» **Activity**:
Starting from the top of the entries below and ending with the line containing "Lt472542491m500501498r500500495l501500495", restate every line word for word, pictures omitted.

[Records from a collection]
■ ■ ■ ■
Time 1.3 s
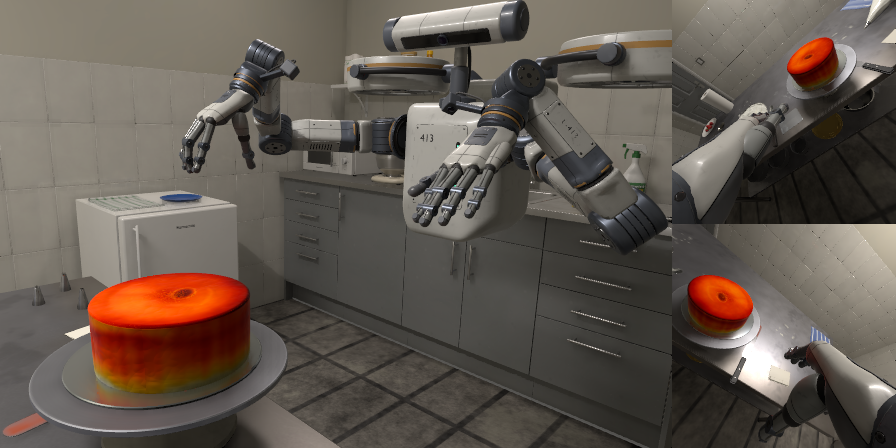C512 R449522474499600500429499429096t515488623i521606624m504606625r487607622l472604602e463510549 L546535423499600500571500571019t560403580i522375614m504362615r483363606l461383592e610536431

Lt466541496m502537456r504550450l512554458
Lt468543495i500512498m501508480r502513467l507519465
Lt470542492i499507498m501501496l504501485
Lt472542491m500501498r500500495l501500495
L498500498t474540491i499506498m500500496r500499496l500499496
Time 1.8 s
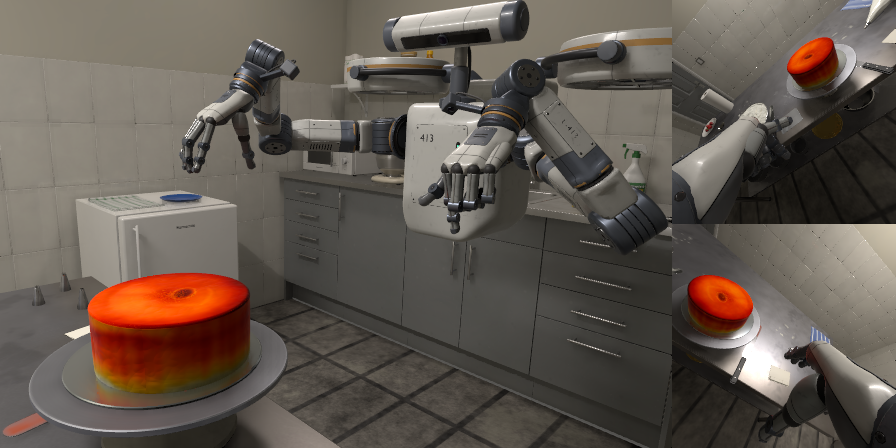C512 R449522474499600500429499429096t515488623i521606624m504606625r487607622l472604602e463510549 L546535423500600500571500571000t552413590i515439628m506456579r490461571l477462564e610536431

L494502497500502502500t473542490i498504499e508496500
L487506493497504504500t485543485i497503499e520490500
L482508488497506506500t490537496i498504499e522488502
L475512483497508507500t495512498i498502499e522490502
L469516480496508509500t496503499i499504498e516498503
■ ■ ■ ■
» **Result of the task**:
Time 1.3 s
C512 R449522474499600500429499429096t515488623i521606624m504606625r487607622l472604602e463510549 L546535423499600500571500571019t560403580i522375614m504362615r483363606l461383592e610536431

Lt466541496m502537456r504550450l512554458
Lt468543495i500512498m501508480r502513467l507519465
Lt470542492i499507498m501501496l504501485
Lt472542491m500501498r500500495l501500495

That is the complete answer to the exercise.